Bielefeld University, Germany

Targeting gene expression cassettes to specific cells is a prerequisite for gene therapy, regenerative medicine and, in our case, for gene dependent prodrug activation therapy (GDEPT). Viruses provide an evolutionary optimized source for gene ferries, yet they need to be tamed and tailored. Since a recombinant Adeno Associated Virus (rAAV) recently became the first gene therapy treatment recommended for approval, we foresee a broader application of such viruses for Synthetic Biology. We established a set of BioBricks enabling the modular assembly of recombinant Adeno-Associated viruses based on serotype 2. We demonstrated that fusion of binding molecules (DARPin, Affibody) to the viral capsid enabled selective targeting to tumor cells expressing surface markers (e.g.

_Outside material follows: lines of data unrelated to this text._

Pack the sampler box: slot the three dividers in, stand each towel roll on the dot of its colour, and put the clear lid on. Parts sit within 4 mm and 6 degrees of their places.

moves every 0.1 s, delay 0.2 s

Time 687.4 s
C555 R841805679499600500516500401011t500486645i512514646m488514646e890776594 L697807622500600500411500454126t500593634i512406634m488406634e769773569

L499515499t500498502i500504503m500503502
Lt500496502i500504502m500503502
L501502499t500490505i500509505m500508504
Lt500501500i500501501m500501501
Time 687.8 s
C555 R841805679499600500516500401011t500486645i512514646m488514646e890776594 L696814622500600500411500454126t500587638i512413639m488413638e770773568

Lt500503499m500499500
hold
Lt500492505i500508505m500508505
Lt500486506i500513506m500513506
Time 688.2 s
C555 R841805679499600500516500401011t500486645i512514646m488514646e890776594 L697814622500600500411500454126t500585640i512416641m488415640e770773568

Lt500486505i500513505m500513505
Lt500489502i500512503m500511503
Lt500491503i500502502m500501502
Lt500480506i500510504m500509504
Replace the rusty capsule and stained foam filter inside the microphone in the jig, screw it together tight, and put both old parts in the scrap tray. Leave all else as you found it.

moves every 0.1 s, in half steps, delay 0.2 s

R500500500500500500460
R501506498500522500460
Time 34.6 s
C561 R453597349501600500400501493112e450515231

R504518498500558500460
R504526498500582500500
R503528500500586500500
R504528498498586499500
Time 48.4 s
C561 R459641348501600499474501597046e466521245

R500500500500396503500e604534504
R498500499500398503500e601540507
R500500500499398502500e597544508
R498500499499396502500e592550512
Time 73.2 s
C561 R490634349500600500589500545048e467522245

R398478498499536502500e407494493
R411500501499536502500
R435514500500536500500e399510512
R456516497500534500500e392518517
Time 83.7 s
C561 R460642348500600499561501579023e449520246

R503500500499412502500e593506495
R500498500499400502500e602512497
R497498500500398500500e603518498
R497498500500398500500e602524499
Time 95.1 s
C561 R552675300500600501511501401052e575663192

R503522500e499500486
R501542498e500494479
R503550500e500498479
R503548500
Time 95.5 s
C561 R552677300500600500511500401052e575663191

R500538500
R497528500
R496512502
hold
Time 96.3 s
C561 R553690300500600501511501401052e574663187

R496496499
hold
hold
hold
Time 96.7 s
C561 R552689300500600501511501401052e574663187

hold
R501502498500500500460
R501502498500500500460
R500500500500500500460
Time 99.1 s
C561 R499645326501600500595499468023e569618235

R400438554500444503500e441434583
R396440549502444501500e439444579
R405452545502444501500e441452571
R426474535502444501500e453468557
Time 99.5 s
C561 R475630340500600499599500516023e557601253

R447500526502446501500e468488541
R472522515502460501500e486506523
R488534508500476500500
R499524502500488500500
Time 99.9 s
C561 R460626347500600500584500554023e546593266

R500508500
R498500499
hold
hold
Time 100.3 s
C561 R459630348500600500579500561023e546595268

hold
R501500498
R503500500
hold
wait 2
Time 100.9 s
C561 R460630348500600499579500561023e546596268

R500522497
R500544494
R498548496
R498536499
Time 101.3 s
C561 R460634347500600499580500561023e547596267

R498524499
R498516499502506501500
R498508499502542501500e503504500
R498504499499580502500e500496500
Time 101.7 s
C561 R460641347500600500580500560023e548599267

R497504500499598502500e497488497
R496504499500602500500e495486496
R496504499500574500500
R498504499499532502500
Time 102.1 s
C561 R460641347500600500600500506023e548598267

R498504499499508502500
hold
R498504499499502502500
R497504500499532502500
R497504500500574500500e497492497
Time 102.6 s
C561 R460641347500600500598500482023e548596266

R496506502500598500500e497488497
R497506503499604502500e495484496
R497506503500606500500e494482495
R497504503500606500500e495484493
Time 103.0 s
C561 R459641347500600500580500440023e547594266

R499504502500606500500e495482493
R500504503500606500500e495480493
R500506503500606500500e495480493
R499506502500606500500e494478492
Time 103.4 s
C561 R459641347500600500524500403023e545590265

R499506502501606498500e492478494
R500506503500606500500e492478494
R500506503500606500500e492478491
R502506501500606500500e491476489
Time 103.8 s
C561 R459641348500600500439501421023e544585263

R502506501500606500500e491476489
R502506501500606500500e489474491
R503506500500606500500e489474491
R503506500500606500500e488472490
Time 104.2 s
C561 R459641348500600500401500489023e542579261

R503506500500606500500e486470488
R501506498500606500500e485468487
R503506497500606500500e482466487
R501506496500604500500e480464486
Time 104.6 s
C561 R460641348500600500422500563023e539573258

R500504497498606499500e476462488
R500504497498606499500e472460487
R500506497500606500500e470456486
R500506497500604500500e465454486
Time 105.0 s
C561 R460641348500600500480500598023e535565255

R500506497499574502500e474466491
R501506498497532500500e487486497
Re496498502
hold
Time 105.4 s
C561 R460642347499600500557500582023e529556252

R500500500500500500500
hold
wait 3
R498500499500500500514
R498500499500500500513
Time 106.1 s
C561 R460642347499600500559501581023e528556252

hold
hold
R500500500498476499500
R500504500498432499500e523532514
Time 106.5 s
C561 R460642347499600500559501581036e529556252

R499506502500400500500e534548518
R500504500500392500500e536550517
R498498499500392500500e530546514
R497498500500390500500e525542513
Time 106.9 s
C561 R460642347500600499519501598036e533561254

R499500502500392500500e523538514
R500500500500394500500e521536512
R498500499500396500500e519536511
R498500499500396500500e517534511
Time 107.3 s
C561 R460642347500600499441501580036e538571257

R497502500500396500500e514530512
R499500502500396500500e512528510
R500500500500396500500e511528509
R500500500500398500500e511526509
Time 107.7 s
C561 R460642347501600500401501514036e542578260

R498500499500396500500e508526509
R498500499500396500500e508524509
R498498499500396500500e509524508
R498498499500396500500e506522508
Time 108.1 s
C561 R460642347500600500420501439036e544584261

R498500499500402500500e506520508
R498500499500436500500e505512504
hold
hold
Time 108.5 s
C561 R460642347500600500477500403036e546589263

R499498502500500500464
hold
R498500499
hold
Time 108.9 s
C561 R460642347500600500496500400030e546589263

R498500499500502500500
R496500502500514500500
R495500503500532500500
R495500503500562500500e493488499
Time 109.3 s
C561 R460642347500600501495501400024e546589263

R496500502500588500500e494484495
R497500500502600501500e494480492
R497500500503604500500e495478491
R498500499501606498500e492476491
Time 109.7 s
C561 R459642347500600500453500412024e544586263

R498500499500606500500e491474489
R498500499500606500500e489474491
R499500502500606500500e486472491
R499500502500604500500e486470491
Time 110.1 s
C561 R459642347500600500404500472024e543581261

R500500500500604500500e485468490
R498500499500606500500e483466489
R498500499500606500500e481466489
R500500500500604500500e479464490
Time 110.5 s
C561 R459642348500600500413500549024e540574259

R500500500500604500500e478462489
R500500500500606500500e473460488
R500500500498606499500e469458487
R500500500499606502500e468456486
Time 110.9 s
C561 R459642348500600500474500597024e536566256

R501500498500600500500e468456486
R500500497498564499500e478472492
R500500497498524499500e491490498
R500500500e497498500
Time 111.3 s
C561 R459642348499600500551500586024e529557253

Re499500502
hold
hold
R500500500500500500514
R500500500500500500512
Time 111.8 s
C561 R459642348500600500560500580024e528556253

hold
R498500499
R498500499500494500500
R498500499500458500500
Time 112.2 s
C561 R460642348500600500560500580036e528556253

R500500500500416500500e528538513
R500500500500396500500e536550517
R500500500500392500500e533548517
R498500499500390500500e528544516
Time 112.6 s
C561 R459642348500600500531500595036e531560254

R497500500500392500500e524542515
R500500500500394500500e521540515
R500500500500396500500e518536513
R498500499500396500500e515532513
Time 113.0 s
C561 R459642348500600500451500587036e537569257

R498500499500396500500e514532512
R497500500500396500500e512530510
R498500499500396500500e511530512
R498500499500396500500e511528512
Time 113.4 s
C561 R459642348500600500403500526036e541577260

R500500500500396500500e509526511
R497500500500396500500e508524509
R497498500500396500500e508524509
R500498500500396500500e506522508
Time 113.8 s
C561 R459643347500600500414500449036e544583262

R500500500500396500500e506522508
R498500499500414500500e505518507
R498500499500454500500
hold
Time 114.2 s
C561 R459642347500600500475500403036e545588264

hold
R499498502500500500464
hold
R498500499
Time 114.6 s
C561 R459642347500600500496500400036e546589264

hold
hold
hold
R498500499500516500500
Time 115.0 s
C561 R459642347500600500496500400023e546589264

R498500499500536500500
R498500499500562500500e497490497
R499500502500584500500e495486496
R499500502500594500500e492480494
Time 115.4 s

EGF-R). As genes of interest we delivered enzymes (CD, TK) activating prodrugs (5FC, ganciclovir). The natural tropism of the viral particle was reduced by capsid mutations. Introducing specific restriction sites flanking two capsid loop coding sequences permitted additional loop insertions, which we used for further modifications or the coding of purification tags. In various cell assays we analyzed and demonstrated the selective binding and killing of tumor cells. Precise gene delivery tools provide the opportunity to apply Synthetic Biology to living organisms and are particular valuable for healthcare.